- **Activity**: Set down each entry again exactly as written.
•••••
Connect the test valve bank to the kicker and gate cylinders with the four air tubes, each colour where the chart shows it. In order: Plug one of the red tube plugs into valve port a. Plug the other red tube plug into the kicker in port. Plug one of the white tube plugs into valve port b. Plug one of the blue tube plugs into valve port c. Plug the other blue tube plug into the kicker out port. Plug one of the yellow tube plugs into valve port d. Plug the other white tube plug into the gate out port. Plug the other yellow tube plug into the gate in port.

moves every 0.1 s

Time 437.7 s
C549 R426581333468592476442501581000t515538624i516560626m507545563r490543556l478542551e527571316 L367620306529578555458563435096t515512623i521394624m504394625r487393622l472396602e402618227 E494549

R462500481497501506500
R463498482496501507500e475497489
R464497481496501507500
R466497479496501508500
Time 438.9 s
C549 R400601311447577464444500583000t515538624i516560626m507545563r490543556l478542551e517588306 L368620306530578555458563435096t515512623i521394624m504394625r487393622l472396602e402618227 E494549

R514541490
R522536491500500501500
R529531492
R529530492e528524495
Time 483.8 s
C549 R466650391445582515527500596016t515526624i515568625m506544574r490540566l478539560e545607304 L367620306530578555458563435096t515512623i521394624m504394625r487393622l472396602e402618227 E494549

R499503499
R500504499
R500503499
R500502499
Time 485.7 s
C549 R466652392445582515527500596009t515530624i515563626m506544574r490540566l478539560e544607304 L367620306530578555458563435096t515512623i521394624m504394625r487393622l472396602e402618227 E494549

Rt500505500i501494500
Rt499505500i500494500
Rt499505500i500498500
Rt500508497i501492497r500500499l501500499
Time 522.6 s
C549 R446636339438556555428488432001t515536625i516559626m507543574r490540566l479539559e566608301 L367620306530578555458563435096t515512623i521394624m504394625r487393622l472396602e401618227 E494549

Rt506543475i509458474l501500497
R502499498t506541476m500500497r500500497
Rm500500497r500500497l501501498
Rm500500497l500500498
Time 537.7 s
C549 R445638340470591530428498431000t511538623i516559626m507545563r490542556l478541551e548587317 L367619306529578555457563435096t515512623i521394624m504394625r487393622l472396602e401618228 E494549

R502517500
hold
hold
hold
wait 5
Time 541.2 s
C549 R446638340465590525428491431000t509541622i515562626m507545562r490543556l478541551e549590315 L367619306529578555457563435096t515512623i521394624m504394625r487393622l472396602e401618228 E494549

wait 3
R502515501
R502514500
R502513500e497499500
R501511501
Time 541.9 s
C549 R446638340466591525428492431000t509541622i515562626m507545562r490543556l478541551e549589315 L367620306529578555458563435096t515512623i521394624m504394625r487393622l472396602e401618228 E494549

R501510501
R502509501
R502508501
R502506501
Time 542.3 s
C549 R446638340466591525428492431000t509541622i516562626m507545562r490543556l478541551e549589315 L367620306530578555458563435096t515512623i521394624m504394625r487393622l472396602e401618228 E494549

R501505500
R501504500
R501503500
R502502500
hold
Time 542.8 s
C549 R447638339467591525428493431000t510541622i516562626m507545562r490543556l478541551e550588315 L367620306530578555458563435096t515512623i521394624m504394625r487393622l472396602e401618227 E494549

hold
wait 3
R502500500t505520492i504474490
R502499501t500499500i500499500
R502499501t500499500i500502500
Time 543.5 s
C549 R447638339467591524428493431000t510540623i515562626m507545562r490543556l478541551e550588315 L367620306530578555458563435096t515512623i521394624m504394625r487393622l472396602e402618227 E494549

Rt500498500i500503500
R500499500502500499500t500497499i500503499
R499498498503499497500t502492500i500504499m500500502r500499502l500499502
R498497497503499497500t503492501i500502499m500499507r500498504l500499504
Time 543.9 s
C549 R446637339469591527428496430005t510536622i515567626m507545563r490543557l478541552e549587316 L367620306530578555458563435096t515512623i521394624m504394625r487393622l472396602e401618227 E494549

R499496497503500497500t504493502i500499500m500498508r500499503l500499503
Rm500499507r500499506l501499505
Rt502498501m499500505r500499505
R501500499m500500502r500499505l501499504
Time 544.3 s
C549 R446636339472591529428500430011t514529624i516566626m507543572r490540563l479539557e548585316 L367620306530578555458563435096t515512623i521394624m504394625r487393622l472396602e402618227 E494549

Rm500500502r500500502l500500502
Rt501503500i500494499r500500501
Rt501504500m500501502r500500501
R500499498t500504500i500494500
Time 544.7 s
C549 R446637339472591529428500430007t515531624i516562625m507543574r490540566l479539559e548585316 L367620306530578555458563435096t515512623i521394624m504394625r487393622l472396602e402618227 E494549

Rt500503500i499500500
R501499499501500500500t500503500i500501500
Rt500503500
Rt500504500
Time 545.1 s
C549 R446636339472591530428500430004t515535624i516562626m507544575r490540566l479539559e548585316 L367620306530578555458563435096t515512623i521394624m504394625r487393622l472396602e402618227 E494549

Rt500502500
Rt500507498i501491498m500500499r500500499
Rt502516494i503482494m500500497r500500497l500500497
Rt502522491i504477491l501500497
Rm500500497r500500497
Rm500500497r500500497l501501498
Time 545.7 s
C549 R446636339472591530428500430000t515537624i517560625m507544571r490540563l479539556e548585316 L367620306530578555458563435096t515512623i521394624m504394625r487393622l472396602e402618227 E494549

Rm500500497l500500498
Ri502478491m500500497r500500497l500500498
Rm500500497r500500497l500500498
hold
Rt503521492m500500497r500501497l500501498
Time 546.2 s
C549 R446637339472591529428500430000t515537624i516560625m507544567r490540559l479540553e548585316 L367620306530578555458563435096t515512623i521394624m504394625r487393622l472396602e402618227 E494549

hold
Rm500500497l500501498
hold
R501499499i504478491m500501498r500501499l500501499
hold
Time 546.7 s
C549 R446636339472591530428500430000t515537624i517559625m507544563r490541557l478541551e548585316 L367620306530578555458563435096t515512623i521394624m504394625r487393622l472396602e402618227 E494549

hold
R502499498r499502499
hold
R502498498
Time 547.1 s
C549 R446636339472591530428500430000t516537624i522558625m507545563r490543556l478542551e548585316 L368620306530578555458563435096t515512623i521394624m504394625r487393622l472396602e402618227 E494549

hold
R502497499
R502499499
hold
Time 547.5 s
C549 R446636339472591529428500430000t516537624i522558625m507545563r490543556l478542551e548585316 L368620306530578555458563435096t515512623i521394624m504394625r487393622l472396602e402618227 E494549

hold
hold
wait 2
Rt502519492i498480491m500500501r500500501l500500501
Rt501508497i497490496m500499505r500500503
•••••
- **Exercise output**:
Connect the test valve bank to the kicker and gate cylinders with the four air tubes, each colour where the chart shows it. In order: Plug one of the red tube plugs into valve port a. Plug the other red tube plug into the kicker in port. Plug one of the white tube plugs into valve port b. Plug one of the blue tube plugs into valve port c. Plug the other blue tube plug into the kicker out port. Plug one of the yellow tube plugs into valve port d. Plug the other white tube plug into the gate out port. Plug the other yellow tube plug into the gate in port.

moves every 0.1 s

Time 437.7 s
C549 R426581333468592476442501581000t515538624i516560626m507545563r490543556l478542551e527571316 L367620306529578555458563435096t515512623i521394624m504394625r487393622l472396602e402618227 E494549

R462500481497501506500
R463498482496501507500e475497489
R464497481496501507500
R466497479496501508500
Time 438.9 s
C549 R400601311447577464444500583000t515538624i516560626m507545563r490543556l478542551e517588306 L368620306530578555458563435096t515512623i521394624m504394625r487393622l472396602e402618227 E494549

R514541490
R522536491500500501500
R529531492
R529530492e528524495
Time 483.8 s
C549 R466650391445582515527500596016t515526624i515568625m506544574r490540566l478539560e545607304 L367620306530578555458563435096t515512623i521394624m504394625r487393622l472396602e402618227 E494549

R499503499
R500504499
R500503499
R500502499
Time 485.7 s
C549 R466652392445582515527500596009t515530624i515563626m506544574r490540566l478539560e544607304 L367620306530578555458563435096t515512623i521394624m504394625r487393622l472396602e402618227 E494549

Rt500505500i501494500
Rt499505500i500494500
Rt499505500i500498500
Rt500508497i501492497r500500499l501500499
Time 522.6 s
C549 R446636339438556555428488432001t515536625i516559626m507543574r490540566l479539559e566608301 L367620306530578555458563435096t515512623i521394624m504394625r487393622l472396602e401618227 E494549

Rt506543475i509458474l501500497
R502499498t506541476m500500497r500500497
Rm500500497r500500497l501501498
Rm500500497l500500498
Time 537.7 s
C549 R445638340470591530428498431000t511538623i516559626m507545563r490542556l478541551e548587317 L367619306529578555457563435096t515512623i521394624m504394625r487393622l472396602e401618228 E494549

R502517500
hold
hold
hold
wait 5
Time 541.2 s
C549 R446638340465590525428491431000t509541622i515562626m507545562r490543556l478541551e549590315 L367619306529578555457563435096t515512623i521394624m504394625r487393622l472396602e401618228 E494549

wait 3
R502515501
R502514500
R502513500e497499500
R501511501
Time 541.9 s
C549 R446638340466591525428492431000t509541622i515562626m507545562r490543556l478541551e549589315 L367620306529578555458563435096t515512623i521394624m504394625r487393622l472396602e401618228 E494549

R501510501
R502509501
R502508501
R502506501
Time 542.3 s
C549 R446638340466591525428492431000t509541622i516562626m507545562r490543556l478541551e549589315 L367620306530578555458563435096t515512623i521394624m504394625r487393622l472396602e401618228 E494549

R501505500
R501504500
R501503500
R502502500
hold
Time 542.8 s
C549 R447638339467591525428493431000t510541622i516562626m507545562r490543556l478541551e550588315 L367620306530578555458563435096t515512623i521394624m504394625r487393622l472396602e401618227 E494549

hold
wait 3
R502500500t505520492i504474490
R502499501t500499500i500499500
R502499501t500499500i500502500
Time 543.5 s
C549 R447638339467591524428493431000t510540623i515562626m507545562r490543556l478541551e550588315 L367620306530578555458563435096t515512623i521394624m504394625r487393622l472396602e402618227 E494549

Rt500498500i500503500
R500499500502500499500t500497499i500503499
R499498498503499497500t502492500i500504499m500500502r500499502l500499502
R498497497503499497500t503492501i500502499m500499507r500498504l500499504
Time 543.9 s
C549 R446637339469591527428496430005t510536622i515567626m507545563r490543557l478541552e549587316 L367620306530578555458563435096t515512623i521394624m504394625r487393622l472396602e401618227 E494549

R499496497503500497500t504493502i500499500m500498508r500499503l500499503
Rm500499507r500499506l501499505
Rt502498501m499500505r500499505
R501500499m500500502r500499505l501499504
Time 544.3 s
C549 R446636339472591529428500430011t514529624i516566626m507543572r490540563l479539557e548585316 L367620306530578555458563435096t515512623i521394624m504394625r487393622l472396602e402618227 E494549

Rm500500502r500500502l500500502
Rt501503500i500494499r500500501
Rt501504500m500501502r500500501
R500499498t500504500i500494500
Time 544.7 s
C549 R446637339472591529428500430007t515531624i516562625m507543574r490540566l479539559e548585316 L367620306530578555458563435096t515512623i521394624m504394625r487393622l472396602e402618227 E494549

Rt500503500i499500500
R501499499501500500500t500503500i500501500
Rt500503500
Rt500504500
Time 545.1 s
C549 R446636339472591530428500430004t515535624i516562626m507544575r490540566l479539559e548585316 L367620306530578555458563435096t515512623i521394624m504394625r487393622l472396602e402618227 E494549

Rt500502500
Rt500507498i501491498m500500499r500500499
Rt502516494i503482494m500500497r500500497l500500497
Rt502522491i504477491l501500497
Rm500500497r500500497
Rm500500497r500500497l501501498
Time 545.7 s
C549 R446636339472591530428500430000t515537624i517560625m507544571r490540563l479539556e548585316 L367620306530578555458563435096t515512623i521394624m504394625r487393622l472396602e402618227 E494549

Rm500500497l500500498
Ri502478491m500500497r500500497l500500498
Rm500500497r500500497l500500498
hold
Rt503521492m500500497r500501497l500501498
Time 546.2 s
C549 R446637339472591529428500430000t515537624i516560625m507544567r490540559l479540553e548585316 L367620306530578555458563435096t515512623i521394624m504394625r487393622l472396602e402618227 E494549

hold
Rm500500497l500501498
hold
R501499499i504478491m500501498r500501499l500501499
hold
Time 546.7 s
C549 R446636339472591530428500430000t515537624i517559625m507544563r490541557l478541551e548585316 L367620306530578555458563435096t515512623i521394624m504394625r487393622l472396602e402618227 E494549

hold
R502499498r499502499
hold
R502498498
Time 547.1 s
C549 R446636339472591530428500430000t516537624i522558625m507545563r490543556l478542551e548585316 L368620306530578555458563435096t515512623i521394624m504394625r487393622l472396602e402618227 E494549

hold
R502497499
R502499499
hold
Time 547.5 s
C549 R446636339472591529428500430000t516537624i522558625m507545563r490543556l478542551e548585316 L368620306530578555458563435096t515512623i521394624m504394625r487393622l472396602e402618227 E494549

hold
hold
wait 2
Rt502519492i498480491m500500501r500500501l500500501
Rt501508497i497490496m500499505r500500503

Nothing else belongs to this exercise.